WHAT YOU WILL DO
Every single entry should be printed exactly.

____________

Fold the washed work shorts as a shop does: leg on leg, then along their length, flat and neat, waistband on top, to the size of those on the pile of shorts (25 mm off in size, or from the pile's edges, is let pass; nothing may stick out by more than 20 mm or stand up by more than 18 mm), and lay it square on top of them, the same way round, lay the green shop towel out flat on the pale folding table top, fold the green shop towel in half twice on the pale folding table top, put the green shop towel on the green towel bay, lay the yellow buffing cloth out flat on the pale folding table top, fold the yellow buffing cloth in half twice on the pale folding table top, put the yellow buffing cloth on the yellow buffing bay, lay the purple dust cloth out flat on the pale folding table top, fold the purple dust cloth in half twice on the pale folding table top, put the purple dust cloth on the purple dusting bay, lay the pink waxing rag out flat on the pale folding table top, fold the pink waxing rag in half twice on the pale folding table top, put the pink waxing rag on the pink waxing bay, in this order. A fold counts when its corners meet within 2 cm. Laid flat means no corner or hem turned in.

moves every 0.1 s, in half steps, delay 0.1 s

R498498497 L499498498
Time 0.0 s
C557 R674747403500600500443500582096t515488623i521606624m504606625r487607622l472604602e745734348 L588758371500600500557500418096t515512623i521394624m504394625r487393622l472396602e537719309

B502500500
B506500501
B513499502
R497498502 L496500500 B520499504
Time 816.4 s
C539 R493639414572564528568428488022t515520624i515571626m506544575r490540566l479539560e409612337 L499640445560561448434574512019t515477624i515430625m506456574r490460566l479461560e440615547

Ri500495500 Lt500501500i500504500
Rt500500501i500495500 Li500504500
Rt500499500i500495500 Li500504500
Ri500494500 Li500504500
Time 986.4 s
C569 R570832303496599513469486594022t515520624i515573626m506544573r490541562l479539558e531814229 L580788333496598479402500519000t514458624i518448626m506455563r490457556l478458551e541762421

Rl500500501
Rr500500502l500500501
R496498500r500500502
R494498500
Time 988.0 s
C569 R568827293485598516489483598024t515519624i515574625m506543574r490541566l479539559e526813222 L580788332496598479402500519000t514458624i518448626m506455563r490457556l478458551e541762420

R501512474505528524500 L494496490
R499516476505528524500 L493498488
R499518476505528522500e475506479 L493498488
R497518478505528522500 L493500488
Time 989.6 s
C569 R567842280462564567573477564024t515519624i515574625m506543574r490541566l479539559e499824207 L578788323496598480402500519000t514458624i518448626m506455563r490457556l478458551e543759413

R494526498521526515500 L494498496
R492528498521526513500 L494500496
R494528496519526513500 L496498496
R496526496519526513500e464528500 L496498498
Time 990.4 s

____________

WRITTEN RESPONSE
Fold the washed work shorts as a shop does: leg on leg, then along their length, flat and neat, waistband on top, to the size of those on the pile of shorts (25 mm off in size, or from the pile's edges, is let pass; nothing may stick out by more than 20 mm or stand up by more than 18 mm), and lay it square on top of them, the same way round, lay the green shop towel out flat on the pale folding table top, fold the green shop towel in half twice on the pale folding table top, put the green shop towel on the green towel bay, lay the yellow buffing cloth out flat on the pale folding table top, fold the yellow buffing cloth in half twice on the pale folding table top, put the yellow buffing cloth on the yellow buffing bay, lay the purple dust cloth out flat on the pale folding table top, fold the purple dust cloth in half twice on the pale folding table top, put the purple dust cloth on the purple dusting bay, lay the pink waxing rag out flat on the pale folding table top, fold the pink waxing rag in half twice on the pale folding table top, put the pink waxing rag on the pink waxing bay, in this order. A fold counts when its corners meet within 2 cm. Laid flat means no corner or hem turned in.

moves every 0.1 s, in half steps, delay 0.1 s

R498498497 L499498498
Time 0.0 s
C557 R674747403500600500443500582096t515488623i521606624m504606625r487607622l472604602e745734348 L588758371500600500557500418096t515512623i521394624m504394625r487393622l472396602e537719309

B502500500
B506500501
B513499502
R497498502 L496500500 B520499504
Time 816.4 s
C539 R493639414572564528568428488022t515520624i515571626m506544575r490540566l479539560e409612337 L499640445560561448434574512019t515477624i515430625m506456574r490460566l479461560e440615547

Ri500495500 Lt500501500i500504500
Rt500500501i500495500 Li500504500
Rt500499500i500495500 Li500504500
Ri500494500 Li500504500
Time 986.4 s
C569 R570832303496599513469486594022t515520624i515573626m506544573r490541562l479539558e531814229 L580788333496598479402500519000t514458624i518448626m506455563r490457556l478458551e541762421

Rl500500501
Rr500500502l500500501
R496498500r500500502
R494498500
Time 988.0 s
C569 R568827293485598516489483598024t515519624i515574625m506543574r490541566l479539559e526813222 L580788332496598479402500519000t514458624i518448626m506455563r490457556l478458551e541762420

R501512474505528524500 L494496490
R499516476505528524500 L493498488
R499518476505528522500e475506479 L493498488
R497518478505528522500 L493500488
Time 989.6 s
C569 R567842280462564567573477564024t515519624i515574625m506543574r490541566l479539559e499824207 L578788323496598480402500519000t514458624i518448626m506455563r490457556l478458551e543759413

R494526498521526515500 L494498496
R492528498521526513500 L494500496
R494528496519526513500 L496498496
R496526496519526513500e464528500 L496498498
Time 990.4 s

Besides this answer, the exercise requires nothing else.